Christened Google Wave, the new feature was given its first public viewing in San Francisco earlier this morning Australian time at Google’s annual developers’ conference.

“I think you will see a form of interaction that you would not have previously imagined,” Google co-found Sergey Brin told a post-launch press conference.

Wave – which began life as a project codenamed Walkabout – is a combination of email and instant messaging and document-, maps- image- and video-sharing all housed under one roof.

Much like a conference call, it also allows for conversations between more than two people to happen simultaneous.

And because it all happens inside a web browser, there is no special software to download or plug-in – which means it can be used from any computer or internet-enabled mobile phone.

“Our communication space is very fragmented today. We have a million different tools for different things with lots of different kinds of overlaps,” said Lars Rassmussen, a senior software engineer with Google Australia

“The most natural way to try and solve that problem is to take all those different tools and try to make them smaller and fit into a single package and maybe integrate them across the boundaries.”

Wave is being released so that the developers – independent software creators – can help iron out the remaining bugs and cook-up a swag of new uses for the service and the platform upon which it is based ahead of a public release later this year.

But Wave is more than just another of Google’s ubiquitous free web services. It’s also a protocol – meaning that it is going after email’s mantle as the predominant internet communications tool.

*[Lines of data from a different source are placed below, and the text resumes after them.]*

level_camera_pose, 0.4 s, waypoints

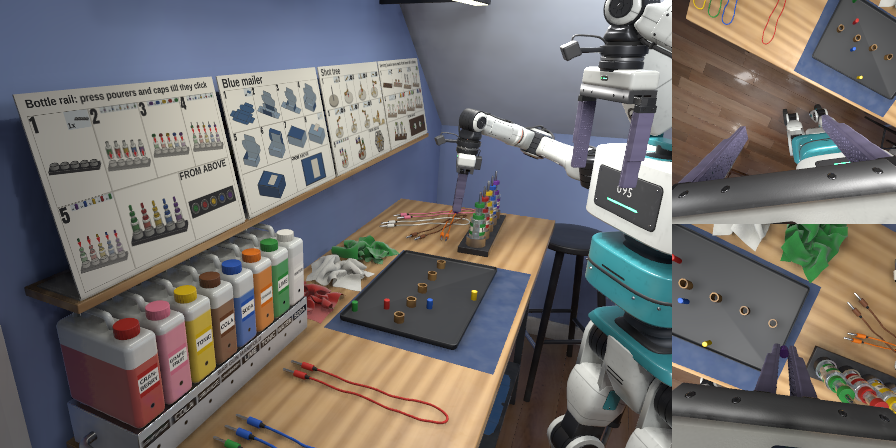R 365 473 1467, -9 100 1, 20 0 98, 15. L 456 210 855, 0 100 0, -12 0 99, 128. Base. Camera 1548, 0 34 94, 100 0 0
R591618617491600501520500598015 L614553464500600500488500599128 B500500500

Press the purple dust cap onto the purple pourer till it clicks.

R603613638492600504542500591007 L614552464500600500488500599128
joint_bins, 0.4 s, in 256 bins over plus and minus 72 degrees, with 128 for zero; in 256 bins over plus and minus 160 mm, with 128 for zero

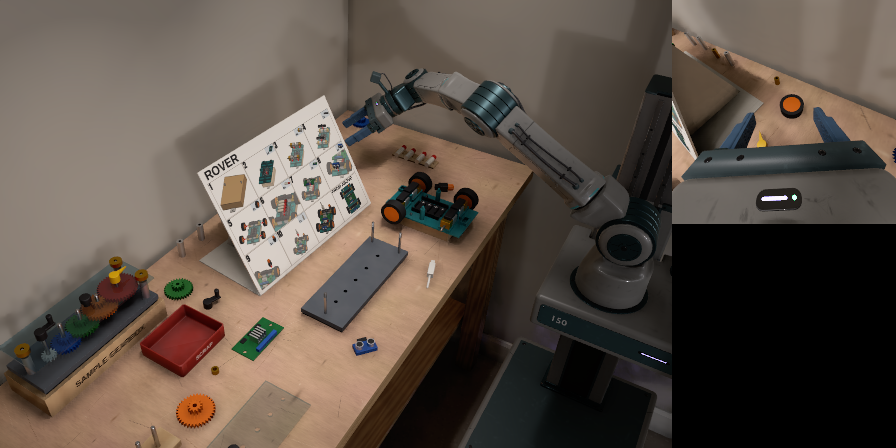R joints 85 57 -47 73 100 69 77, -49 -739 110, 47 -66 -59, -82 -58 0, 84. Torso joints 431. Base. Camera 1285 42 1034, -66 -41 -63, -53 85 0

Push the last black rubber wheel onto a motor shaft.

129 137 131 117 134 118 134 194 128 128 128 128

And despite the recent growth of web-based email services like Hotmail and Gmail, most of the world’s email runs through Microsoft’s Outlook client.

And to encourage organisations to catch the Wave, Google is offering it up as an open source protocol, meaning that anyone – even a competitor – can box it up and host it on their servers.

Wave is the creation of Danish brothers Lars and Jens Rasmussen, who together with Australian Noel Gordon and Stephen Ma – founded and later sold what became known as Google Maps to Google for an undisclosed sum in 2005.

Lars has worked for Google and lived in Australia since the sale and enticed Jens to leave Google’s headquarters near join him in 2007.

The pair and the Wave team – who have been given the full backing of Google co-founders Sergey Brin and Larry Page – have been working on the project out of Google’s offices in Sydney.

Stephen Hutcheon is attending the San Francisco conference as a guest of Google.